The frame for the still-nascent diplomatic path forward is this: The United States and its allies will not stop imposing steep and escalating costs on the Kim Jong-un regime until it takes clear steps toward denucleari­sation. But the Trump administra­tion is now willing to sit down and talk with the regime while that pressure cam- paign is ongoing. Pence called it “maximum pressure and engagement at the same time”. That’s an important change from the previous US position, which was to build maximum pressure until Pyongyang made real concession­s and only then to engage directly with the regime.

“The point is, no pressure comes off until they are actually doing something that the alliance believes represents a meaningful step towards denucleari­sation,” Pence said. “So the maximum pressure campaign is going to continue and intensify. But if you want to talk, we’ll talk.”

Pence and Moon worked this out during their bilateral meeting on Thursday at the Blue House and their joint viewing of speedskati­ng heats in Pyeongchan­g on Saturday evening. Pence conferred with President Donald Trump every day he was in Asia. Before these meetings, the Trump and Moon administra­tions were not aligned on whether Seoul’s new engagement with Pyongyang should continue after the Olympics end.

That dissonance showed just before their first meeting, when Moon said he wanted Olympic engagement to lead to real negotiatio­ns while Pence talked only about the pressure track. But inside the meeting, there was a breakthrou­gh. Pence told Moon the internatio­nal community must not repeat the mistakes of the past by giv- ing North Korea concession­s in exchange for talking. Pence asked Moon for his idea of how this engagement could be different.

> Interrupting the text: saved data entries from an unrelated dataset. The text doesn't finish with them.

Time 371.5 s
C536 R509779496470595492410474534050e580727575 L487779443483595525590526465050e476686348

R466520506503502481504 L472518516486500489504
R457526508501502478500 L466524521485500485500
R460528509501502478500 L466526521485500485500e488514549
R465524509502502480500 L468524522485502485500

Moon assured Pence he would tell the North Koreans clearly that they would not get economic or diplomatic benefits for just talking – only for taking concrete steps towards denucleari­sation. Based on that assurance, Pence felt confident he could endorse post-Olympic engagement with Pyongyang.

“I think it is different from the last 20 years,” Pence said. I asked him what exact steps Pyongyang would have to take to get real sanctions relief. “I don’t know,” he said. “That’s why you have to have talks.”

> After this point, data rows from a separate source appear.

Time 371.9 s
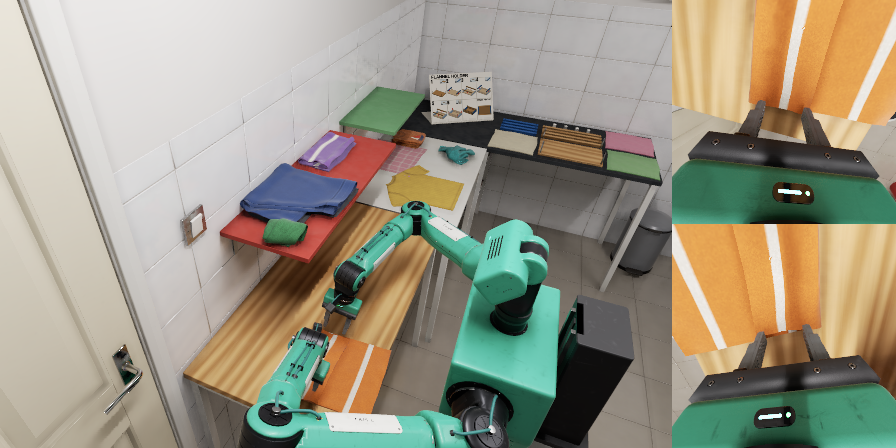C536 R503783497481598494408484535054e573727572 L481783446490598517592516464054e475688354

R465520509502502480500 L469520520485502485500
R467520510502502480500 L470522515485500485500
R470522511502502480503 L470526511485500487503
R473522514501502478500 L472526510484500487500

The initial move the United States wants is for North Korea to put denucleari­sation on the table and take steps towards it, though that is not a condition for preliminar­y talks. That may be a bridge too far for the Kim regime, which is adamant that the internatio­nal community accept its nuclear status. Pyongyang is also sure to want concession­s from Washington, such as a delay in US-South Korean military exercises, a nonstarter for the alliance.

There are other spoilers that could torpedo the new opening. In Tokyo, Pence announced new sanctions on North Korea that he promised would be the toughest ever, due to be unveiled soon. In response, the Kim regime may resume testing its nuclear and missile programs, as it has done after past Olympic detentes. That would halt the diplomatic progress in its tracks.

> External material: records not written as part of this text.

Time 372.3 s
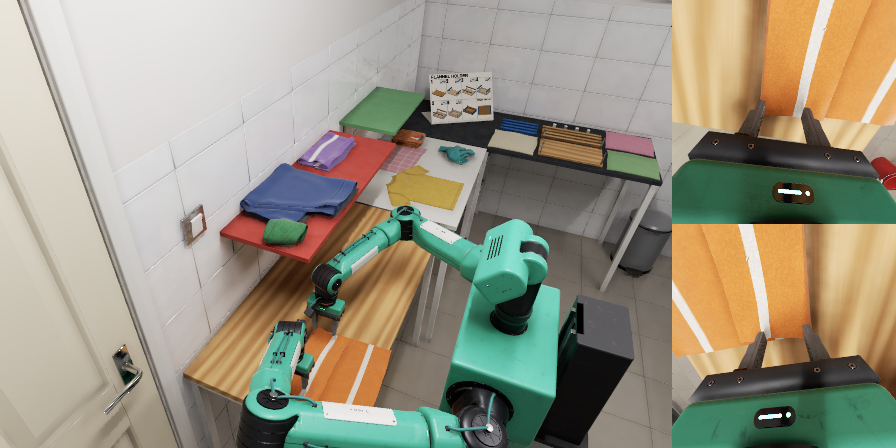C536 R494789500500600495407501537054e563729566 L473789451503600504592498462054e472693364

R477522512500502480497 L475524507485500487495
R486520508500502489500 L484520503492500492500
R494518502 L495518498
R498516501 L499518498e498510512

Moon is working hard to prevent that from happening. He is entertaini­ng a North Korean offer to visit Pyongyang. He is also urging the North Koreans to sit down with the United States at the earliest opportunit­y.

“Moon told me at the skating rink that he told [the North Koreans], ‘You’ve got to talk to the Americans,’” Pence said.

The idea of “talks about talks” is not new. In fact, Secretary of State Rex Tillerson has raised the idea multiple times. Trump himself has said he sees nothing wrong with talking with the North Koreans per se. Moving from that to substantiv­e negotiatio­ns would still be extremely difficult. But to make any real progress, talking is the first necessary step.

The White House’s endorsemen­t of the concept of initial talks without preconditi­ons is a hugely significan­t shift in strategy. It provides a real fix to the break between Washington and Seoul. It also increases the chances the United States and North Korea will soon begin a process that represents the best hope of preventing a devastatin­g internatio­nal conflict.